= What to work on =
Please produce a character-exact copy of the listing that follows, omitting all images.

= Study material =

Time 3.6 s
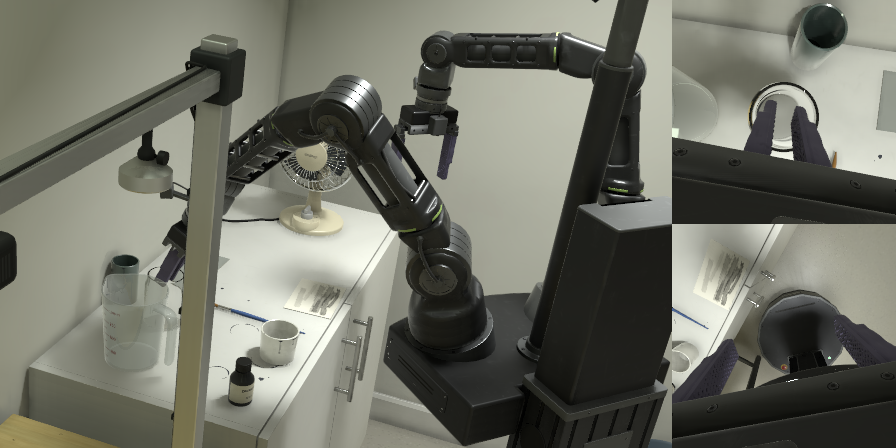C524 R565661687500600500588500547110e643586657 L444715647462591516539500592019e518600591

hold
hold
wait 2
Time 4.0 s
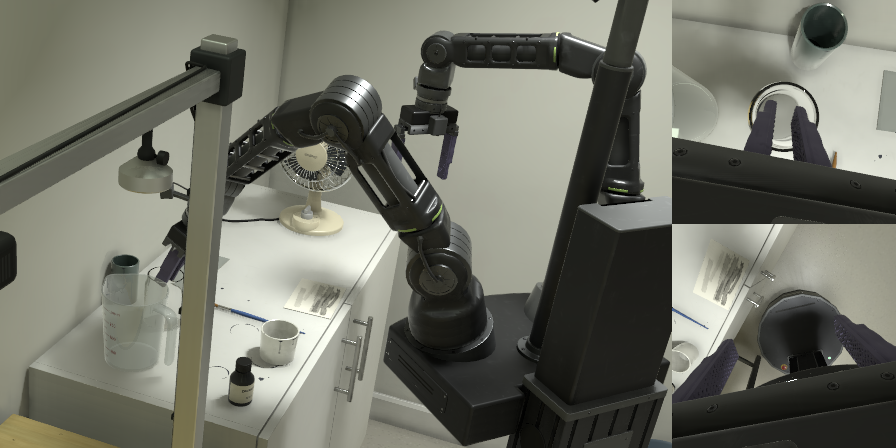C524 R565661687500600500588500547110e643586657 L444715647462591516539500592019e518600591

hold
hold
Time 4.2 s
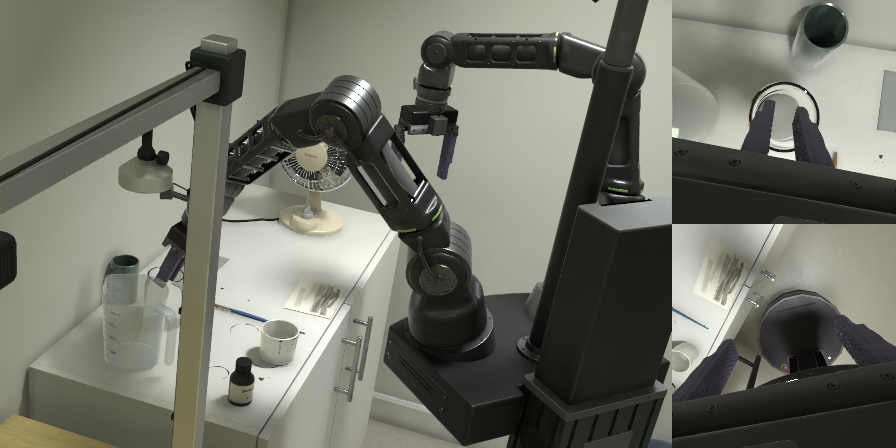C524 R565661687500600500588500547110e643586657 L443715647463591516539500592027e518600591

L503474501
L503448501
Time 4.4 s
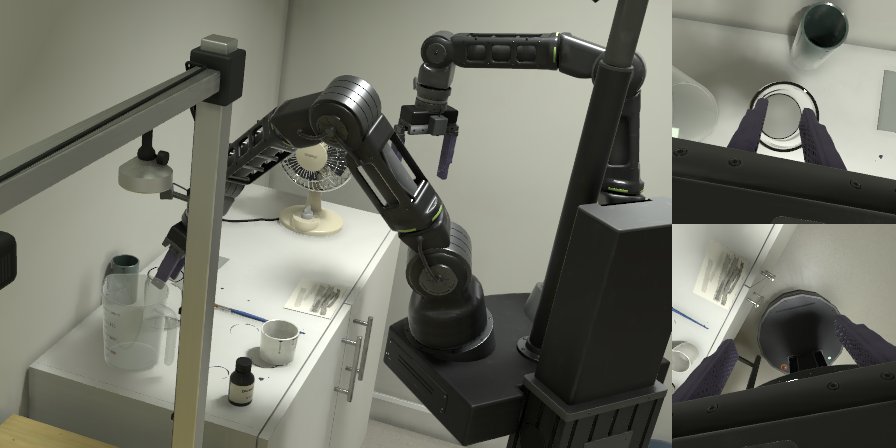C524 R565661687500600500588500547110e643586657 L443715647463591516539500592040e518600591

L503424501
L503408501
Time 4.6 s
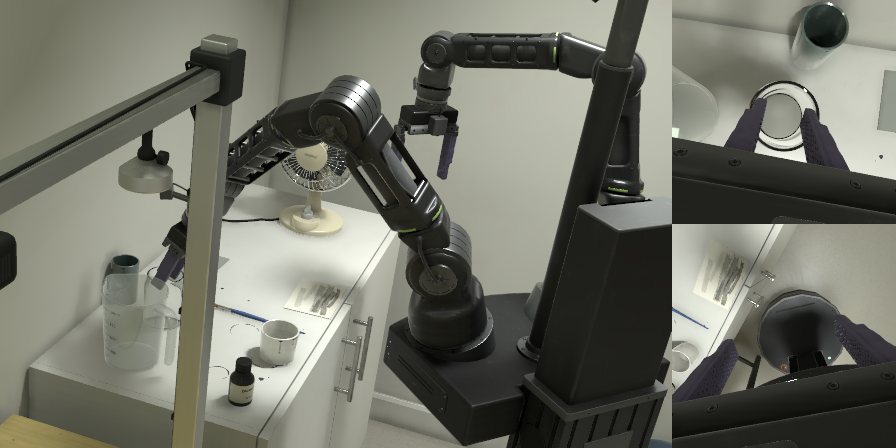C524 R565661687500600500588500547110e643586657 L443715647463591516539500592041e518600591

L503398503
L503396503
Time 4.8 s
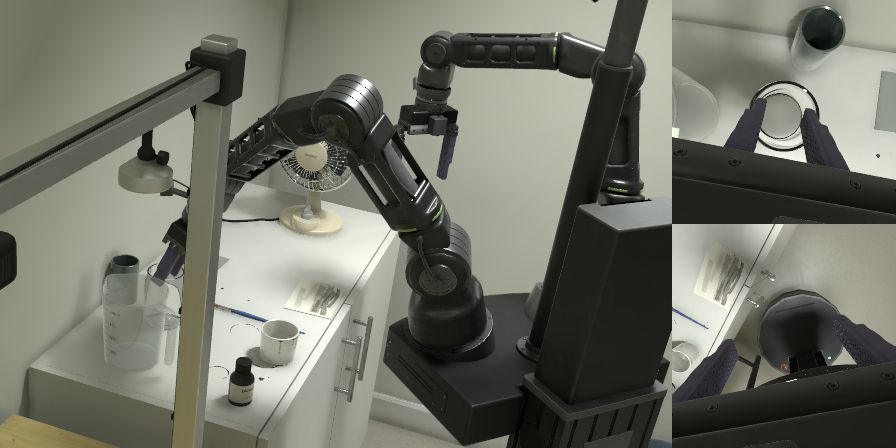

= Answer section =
Time 3.6 s
C524 R565661687500600500588500547110e643586657 L444715647462591516539500592019e518600591

hold
hold
wait 2
Time 4.0 s
C524 R565661687500600500588500547110e643586657 L444715647462591516539500592019e518600591

hold
hold
Time 4.2 s
C524 R565661687500600500588500547110e643586657 L443715647463591516539500592027e518600591

L503474501
L503448501
Time 4.4 s
C524 R565661687500600500588500547110e643586657 L443715647463591516539500592040e518600591

L503424501
L503408501
Time 4.6 s
C524 R565661687500600500588500547110e643586657 L443715647463591516539500592041e518600591

L503398503
L503396503
Time 4.8 s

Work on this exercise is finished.